Kısacası, önümüzdeki dönemde likidite ve resesyon endişeleri öncülüğünde risk algısındaki eğilim piyasalar açısından belirleyici olacak. Bu doğrultuda da özellikle 14 Haziran FED ve 15 Haziran ECB toplantısına kadar açıklanacak makro verilerden gelecek sinyallerin riskli varlıklar açısından önemli olmaya devam edeceğini düşünüyoruz. Açıklanan birçok makro veri karışık yönde sinyaller üretiyor. Büyüme tarafında bazı öncü verilerde zayıf yönde sinyaller görsek de belirgin anlamda bir soğuma işareti henüz görülmüyor. Çekirdek enflasyonun ise nispeten yapışkan kalmaya devam ettiğini görüyoruz ki Haziran ayında duraklamaya gidilebilecek olsa da bu merkez bankalarının bir süre daha faizleri yüksek seviyelerde tutmalarına neden olabilir. Bu doğrultuda da 13 Haziran’da açıklanacak ABD enflasyon verilerinin kısa vadede takip edilecek önemli verilerden biri olduğunu hatırlatalım.

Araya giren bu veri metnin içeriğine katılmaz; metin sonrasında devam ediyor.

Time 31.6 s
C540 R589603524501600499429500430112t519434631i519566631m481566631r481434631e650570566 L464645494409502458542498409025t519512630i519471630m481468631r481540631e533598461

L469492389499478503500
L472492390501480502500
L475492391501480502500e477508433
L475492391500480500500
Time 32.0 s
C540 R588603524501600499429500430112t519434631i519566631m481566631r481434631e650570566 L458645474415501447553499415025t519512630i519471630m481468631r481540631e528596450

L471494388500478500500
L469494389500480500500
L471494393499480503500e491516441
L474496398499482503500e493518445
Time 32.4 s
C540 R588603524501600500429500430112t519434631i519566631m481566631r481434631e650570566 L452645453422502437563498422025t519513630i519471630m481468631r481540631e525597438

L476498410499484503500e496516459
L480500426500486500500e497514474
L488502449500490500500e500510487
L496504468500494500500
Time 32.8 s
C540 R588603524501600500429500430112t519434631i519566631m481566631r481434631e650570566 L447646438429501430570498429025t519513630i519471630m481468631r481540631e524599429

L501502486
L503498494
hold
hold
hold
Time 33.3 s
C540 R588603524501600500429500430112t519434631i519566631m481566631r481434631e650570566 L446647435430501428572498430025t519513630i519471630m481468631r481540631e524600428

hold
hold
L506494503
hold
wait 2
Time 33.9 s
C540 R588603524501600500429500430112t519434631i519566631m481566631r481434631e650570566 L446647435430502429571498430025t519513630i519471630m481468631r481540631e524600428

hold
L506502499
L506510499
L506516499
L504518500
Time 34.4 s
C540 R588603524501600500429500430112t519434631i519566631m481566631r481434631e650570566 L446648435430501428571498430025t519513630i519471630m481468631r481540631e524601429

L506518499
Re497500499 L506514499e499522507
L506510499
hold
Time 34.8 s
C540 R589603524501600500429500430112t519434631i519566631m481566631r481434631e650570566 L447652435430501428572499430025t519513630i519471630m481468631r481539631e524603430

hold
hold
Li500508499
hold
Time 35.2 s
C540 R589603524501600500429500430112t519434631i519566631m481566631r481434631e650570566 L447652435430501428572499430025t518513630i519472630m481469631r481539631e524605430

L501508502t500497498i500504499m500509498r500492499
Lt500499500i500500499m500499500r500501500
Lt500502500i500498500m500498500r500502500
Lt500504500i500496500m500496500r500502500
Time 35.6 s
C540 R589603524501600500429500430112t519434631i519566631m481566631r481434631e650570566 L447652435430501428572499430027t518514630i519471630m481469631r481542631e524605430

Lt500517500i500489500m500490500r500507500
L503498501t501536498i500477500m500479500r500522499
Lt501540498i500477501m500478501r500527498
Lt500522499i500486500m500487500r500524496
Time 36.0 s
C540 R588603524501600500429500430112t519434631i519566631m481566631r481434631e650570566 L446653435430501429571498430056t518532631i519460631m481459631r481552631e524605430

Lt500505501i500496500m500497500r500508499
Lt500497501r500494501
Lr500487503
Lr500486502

Piyasa yapısına baktığımızda ise, ana varlık gruplarında trend karşıtı hareketlerin etkili olduğunu görüyoruz. Hisselerde ve tahvil faizlerinde yükselişlerin, uzun vadeli dip oluşumu sinyalleri üreten dolar endeksinde yukarı hareketin etkisini sürdürdüğünü, 2023 diplerini aşağı geçen emtialarda tepki yükselişlerinin etkili olduğunu ve zirve seviyelerden geri çekilen altında ise 1940 destek bölgesi üzerinde yatay eğilimin etkili olduğunu görüyoruz. Küresel risk barometresi olarak da izlediğimiz S&P 500 endeksinde kısa vadede yükseliş hareketi devam edebilir. Yukarıda 4300-4320 direnç bölgesi önemini koruyor. Ancak yukarı yönlü potansiyelin sınırlı olduğunu, son yaşadığımız hareketlerin geçici olduğunu düşünüyoruz.  Beklediğimiz riskten kaçış fiyatlaması ile daha uzun vadede 3500 ana destek bölgesinin tekrar test edilebileceğini bekliyoruz.

Kısacası borç tavanı anlaşması, FED’in faiz artırım döngüsünün bittiğine ve resesyonun kaçınılabilir olduğuna dair iyimserlik, kısa vadede piyasalara destek olsa da biz, hisse senetlerinde ayı piyasasının sonlanmadığını, parasal sıkılaşmanın gecikmeli etkileri belirginleştikçe resesyon fiyatlaması oluşmasını ve bankacılık sektöründe son yaşanan gelişmelerin daha görünür hale gelmesinin önemli bir risk oluşturduğunu düşünmeye devam ediyoruz. Strateji raporlarımızda sıklıkla vurguladığımız gibi küresel piyasalarda önümüzdeki dönemde riskten kaçış fiyatlaması bekliyoruz. Bu beklediğimiz büyük düşüşün yaz aylarında veya sonbaharda bir dip ile son bulacağını inanıyoruz.